From 7dc9d837921c30191ead294a488cbc0a75b58ea9 Mon Sep 17 00:00:00 2001
From: rabbitblood <hongmingwangrabbit@gmail.com>
Date: Tue, 14 Apr 2026 19:32:01 -0700
Subject: [PATCH] fix(scheduler): recover from panics + add liveness watchdog
 (#85)
MIME-Version: 1.0
Content-Type: text/plain; charset=UTF-8
Content-Transfer-Encoding: 8bit

The scheduler died silently on 2026-04-14 14:21 UTC and stayed dead for
12+ hours. Platform restart didn't recover it. Root cause: tick() and
fireSchedule() goroutines have no panic recovery. A single bad row, bad
cron expression, DB blip, or transient panic anywhere in the chain
permanently kills the scheduler goroutine — and the only signal to an
operator is "no crons firing", which is invisible if you're not watching.

Specifically:

  func (s *Scheduler) Start(ctx context.Context) {
      for {
          select {
          case <-ticker.C:
              s.tick(ctx)   // <- if this panics, the for-loop exits forever
          }
      }
  }

And inside tick:

  go func(s2 scheduleRow) {
      defer wg.Done()
      defer func() { <-sem }()
      s.fireSchedule(ctx, s2)   // <- panic here propagates up wg.Wait()
  }(sched)

Two `defer recover()` additions:

1. In Start's tick wrapper — a panic in tick() (DB scan, cron parse,
   row processing) is logged and the next tick fires normally.
2. In each fireSchedule goroutine — a single bad workspace can't take
   the rest of the batch down.

Plus a liveness watchdog:

- Scheduler now records `lastTickAt` after each successful tick.
- New methods `LastTickAt()` and `Healthy()` (true if last tick within
  2× pollInterval = 60s).
- Initialised at Start so Healthy() returns true on a fresh process.

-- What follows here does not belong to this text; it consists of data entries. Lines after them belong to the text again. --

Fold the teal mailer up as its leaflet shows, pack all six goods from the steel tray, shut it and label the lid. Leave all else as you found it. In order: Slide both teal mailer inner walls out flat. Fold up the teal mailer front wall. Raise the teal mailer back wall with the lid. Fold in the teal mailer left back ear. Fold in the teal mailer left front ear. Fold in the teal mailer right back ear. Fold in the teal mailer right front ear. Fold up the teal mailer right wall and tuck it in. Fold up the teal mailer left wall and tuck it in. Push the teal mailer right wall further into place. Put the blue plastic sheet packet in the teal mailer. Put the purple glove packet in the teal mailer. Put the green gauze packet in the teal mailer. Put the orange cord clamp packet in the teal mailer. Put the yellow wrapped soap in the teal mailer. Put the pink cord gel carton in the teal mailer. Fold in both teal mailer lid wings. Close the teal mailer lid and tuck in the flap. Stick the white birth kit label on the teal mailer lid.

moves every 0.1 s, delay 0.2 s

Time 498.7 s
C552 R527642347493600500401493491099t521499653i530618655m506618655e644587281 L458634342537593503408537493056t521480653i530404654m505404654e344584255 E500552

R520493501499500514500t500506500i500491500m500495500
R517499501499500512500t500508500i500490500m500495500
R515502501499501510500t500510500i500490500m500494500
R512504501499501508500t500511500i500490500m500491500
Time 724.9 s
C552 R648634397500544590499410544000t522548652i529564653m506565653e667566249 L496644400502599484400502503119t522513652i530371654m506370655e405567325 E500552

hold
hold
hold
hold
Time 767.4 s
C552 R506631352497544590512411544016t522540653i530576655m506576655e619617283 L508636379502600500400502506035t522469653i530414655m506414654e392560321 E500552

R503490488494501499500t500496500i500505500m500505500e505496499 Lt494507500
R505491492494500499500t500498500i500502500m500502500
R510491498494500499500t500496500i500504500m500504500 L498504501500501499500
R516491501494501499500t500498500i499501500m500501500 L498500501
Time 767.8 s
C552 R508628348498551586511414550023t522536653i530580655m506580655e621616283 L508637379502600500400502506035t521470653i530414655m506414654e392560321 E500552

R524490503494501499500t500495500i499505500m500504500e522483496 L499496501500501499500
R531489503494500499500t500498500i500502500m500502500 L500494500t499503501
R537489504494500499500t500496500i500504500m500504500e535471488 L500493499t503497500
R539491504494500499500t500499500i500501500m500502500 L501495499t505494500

Endpoint plumbing for /admin/scheduler/health is a follow-up — needs
threading the scheduler instance through router.Setup(). Documented
on #85.

Closes the silent-outage failure mode of #85. The other proposed
fixes (force-kill on /restart hang, active_tasks watchdog) are
separate concerns tracked in #85's comments.
---
 platform/internal/scheduler/scheduler.go | 59 +++++++++++++++++++++++-
 1 file changed, 58 insertions(+), 1 deletion(-)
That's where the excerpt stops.